Bwin and PartyGaming had decided to merge nearly six months ago and had announced their intention on July 29, 2010. The new gaming company, which will result from the merger, will be christened Bwin.party Digital Entertainment Plc. The company will be on the London Stock Exchange list and its headquarters will be in Gibraltar. Norbert Teufelberger and Jim Ryan will be the co CEO’s of Bwin.party Digital Entertainment Plc.

The co CEOs of the new company released a joint press statement immediately after the shareholders meetings. According to this statement, theses meetings were a milestone in the merger process, putting it well on the way to a successful conclusion. The CEOs expressed their delight that the shareholders of both companies understood the operational, strategic, and financial benefits of merging and creating the largest online gaming company in the world.

Bwin shareholders hold 51.6 percent of the shares of the new company and PartyGaming shareholders hold 48.4 percent. According to the prospectus of PartyGaming, which was released on Dec 23, 2010, Bwin and PartyGaming will continue to operate independently, owing to which the community of players at Bwin and PartyGaming will not notice any difference at the operational level.

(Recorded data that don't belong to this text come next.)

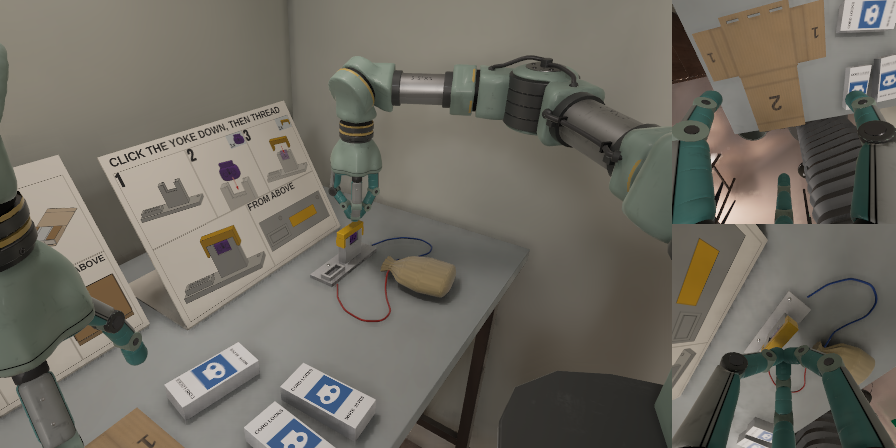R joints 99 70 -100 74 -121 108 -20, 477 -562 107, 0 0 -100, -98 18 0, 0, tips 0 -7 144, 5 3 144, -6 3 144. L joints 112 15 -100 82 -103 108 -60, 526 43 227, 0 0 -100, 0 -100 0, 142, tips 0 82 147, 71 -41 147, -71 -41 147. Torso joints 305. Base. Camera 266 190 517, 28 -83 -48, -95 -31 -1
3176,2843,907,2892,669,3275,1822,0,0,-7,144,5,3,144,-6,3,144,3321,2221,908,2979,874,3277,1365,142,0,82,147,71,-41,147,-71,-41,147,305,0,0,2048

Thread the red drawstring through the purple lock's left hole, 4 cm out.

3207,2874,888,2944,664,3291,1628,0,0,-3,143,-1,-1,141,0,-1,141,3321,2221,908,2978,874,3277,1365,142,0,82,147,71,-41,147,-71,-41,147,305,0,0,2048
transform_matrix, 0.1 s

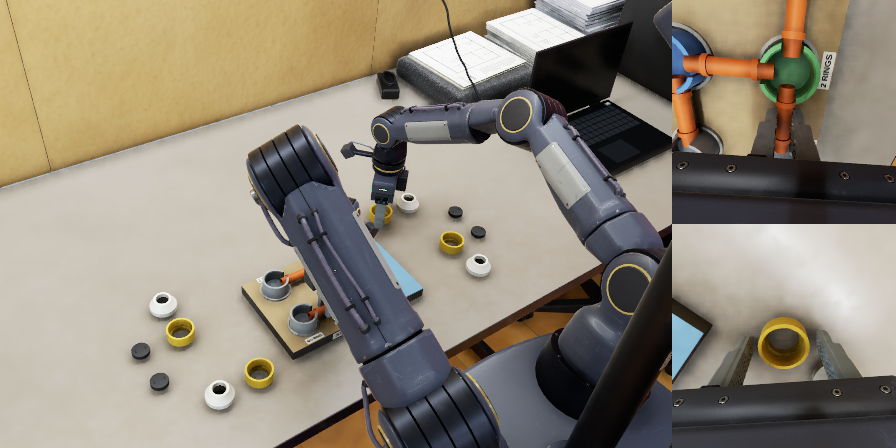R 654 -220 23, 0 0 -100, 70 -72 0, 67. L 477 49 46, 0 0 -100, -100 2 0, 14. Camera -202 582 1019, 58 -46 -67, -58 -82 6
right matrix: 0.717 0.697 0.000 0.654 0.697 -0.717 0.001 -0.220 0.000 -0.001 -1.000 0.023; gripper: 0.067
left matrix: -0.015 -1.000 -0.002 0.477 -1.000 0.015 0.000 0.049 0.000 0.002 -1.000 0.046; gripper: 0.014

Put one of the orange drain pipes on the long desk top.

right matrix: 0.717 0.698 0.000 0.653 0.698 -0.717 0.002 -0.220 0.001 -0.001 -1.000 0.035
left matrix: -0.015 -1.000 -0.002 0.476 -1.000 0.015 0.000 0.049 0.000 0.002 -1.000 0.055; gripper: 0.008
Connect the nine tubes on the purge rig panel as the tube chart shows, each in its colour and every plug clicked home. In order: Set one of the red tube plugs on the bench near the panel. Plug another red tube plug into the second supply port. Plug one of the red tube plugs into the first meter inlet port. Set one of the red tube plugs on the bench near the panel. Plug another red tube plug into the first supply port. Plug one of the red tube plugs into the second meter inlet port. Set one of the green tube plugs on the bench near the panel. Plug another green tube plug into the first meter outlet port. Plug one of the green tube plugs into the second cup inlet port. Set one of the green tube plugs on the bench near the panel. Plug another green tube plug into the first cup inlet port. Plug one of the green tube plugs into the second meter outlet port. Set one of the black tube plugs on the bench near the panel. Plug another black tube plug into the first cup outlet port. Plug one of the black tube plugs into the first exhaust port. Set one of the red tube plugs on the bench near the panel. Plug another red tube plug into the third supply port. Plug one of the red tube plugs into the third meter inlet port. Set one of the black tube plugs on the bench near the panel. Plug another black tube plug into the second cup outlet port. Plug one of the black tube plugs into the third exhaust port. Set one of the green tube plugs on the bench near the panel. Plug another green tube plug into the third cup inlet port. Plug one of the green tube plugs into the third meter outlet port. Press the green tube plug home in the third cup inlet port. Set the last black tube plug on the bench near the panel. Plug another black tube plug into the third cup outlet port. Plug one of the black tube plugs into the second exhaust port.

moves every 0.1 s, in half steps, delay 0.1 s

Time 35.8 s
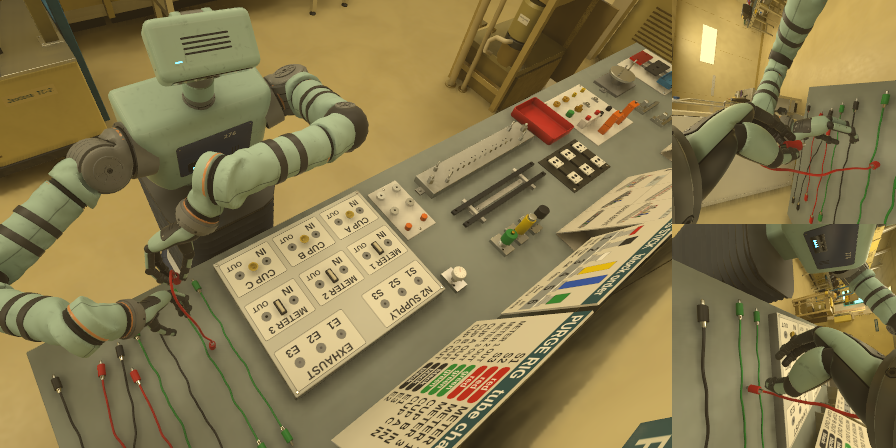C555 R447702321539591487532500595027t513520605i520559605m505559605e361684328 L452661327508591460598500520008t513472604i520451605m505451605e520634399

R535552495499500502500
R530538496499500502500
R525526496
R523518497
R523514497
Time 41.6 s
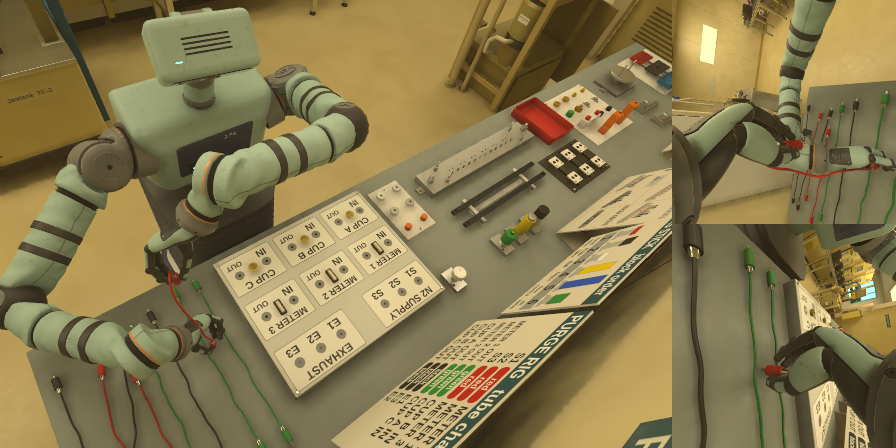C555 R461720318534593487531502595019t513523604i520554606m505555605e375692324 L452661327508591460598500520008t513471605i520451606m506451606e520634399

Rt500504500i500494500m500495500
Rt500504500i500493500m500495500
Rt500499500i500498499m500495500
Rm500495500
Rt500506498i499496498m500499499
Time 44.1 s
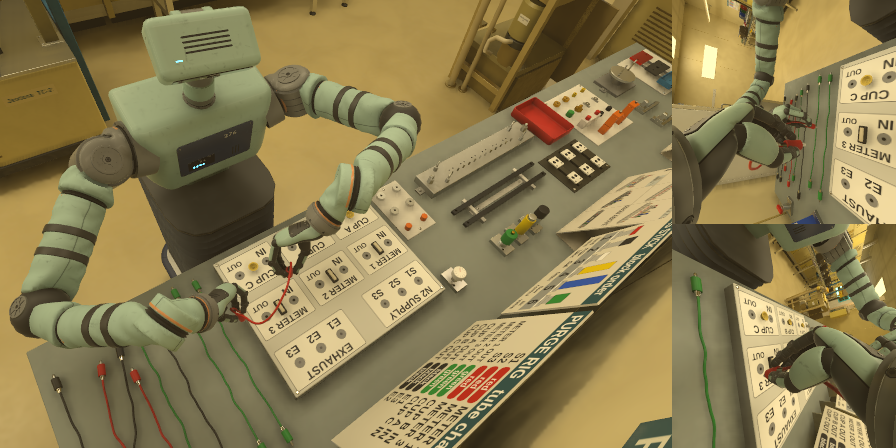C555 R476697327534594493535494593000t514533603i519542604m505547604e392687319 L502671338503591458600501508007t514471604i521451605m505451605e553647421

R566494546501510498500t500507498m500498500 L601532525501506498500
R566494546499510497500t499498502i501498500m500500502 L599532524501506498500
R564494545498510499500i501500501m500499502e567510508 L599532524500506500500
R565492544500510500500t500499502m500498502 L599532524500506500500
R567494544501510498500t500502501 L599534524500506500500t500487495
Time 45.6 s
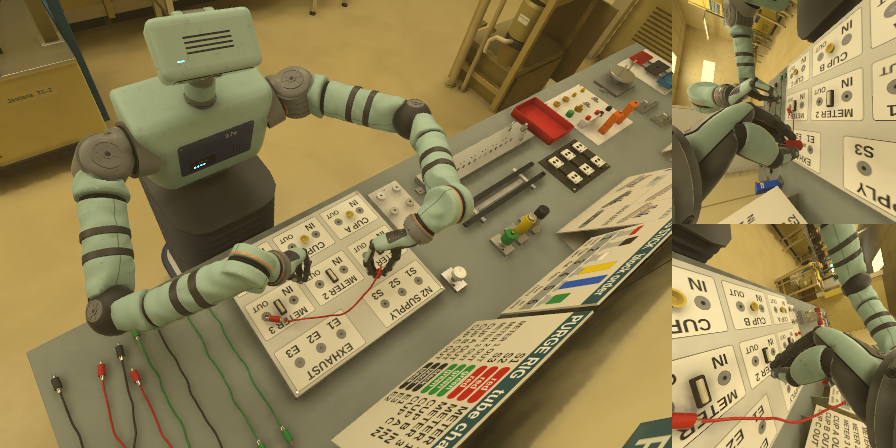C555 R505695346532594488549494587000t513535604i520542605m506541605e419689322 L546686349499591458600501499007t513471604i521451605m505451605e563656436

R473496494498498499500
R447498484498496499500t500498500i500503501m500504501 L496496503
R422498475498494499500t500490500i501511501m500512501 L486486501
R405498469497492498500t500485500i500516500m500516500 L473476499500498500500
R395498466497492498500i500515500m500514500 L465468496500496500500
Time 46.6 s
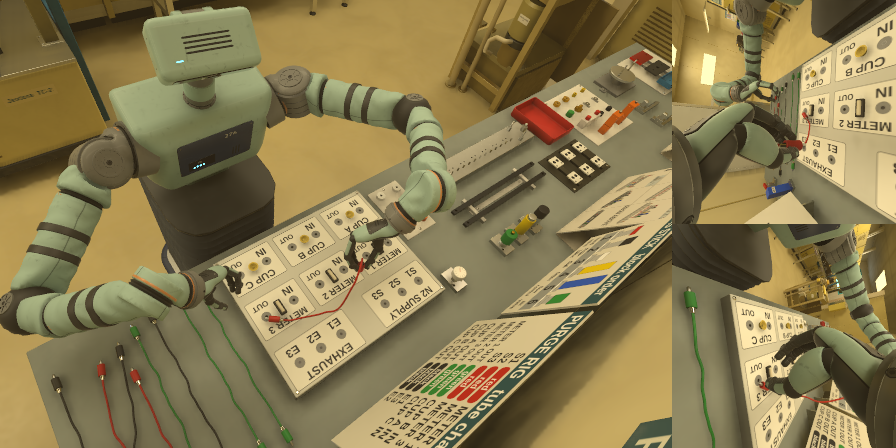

However, players will reap benefits indirectly. The merger is expected to generate revenues of around €700 million, EBITDA of around €200 million approximately, post tax profit of around €100 million, and net assets worth more than €1.27 billion, states the prospectus. The merger will result in annual savings worth more than €55 million approximately, of which €40 million will be brought into effect in 2012 and the rest in 2013.

The new company plans to create an innovation laboratory to develop new social games, establish long-term relationships with prominent gaming bodies, push for the regulation and liberalization of the online gaming market in the USA, and explore possibilities for making more acquisitions in future.